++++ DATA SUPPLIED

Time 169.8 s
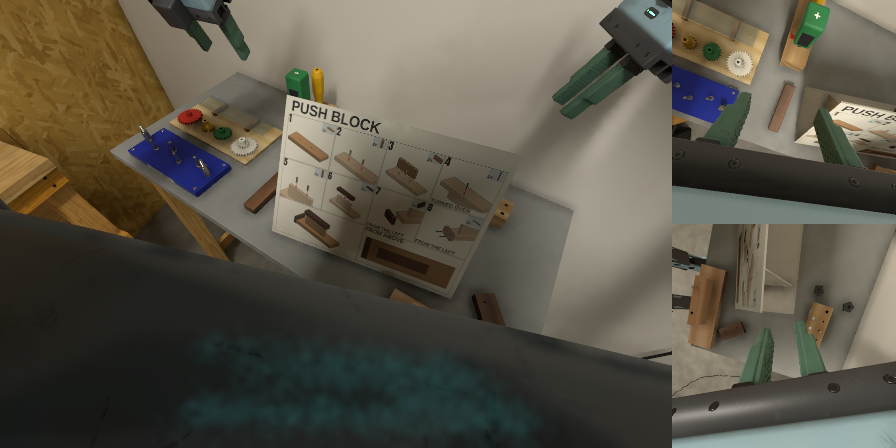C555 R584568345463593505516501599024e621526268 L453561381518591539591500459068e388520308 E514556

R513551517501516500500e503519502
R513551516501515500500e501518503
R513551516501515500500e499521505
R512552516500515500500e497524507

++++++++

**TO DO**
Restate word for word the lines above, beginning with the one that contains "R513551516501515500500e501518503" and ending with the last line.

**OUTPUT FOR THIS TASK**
R513551516501515500500e501518503
R513551516501515500500e499521505
R512552516500515500500e497524507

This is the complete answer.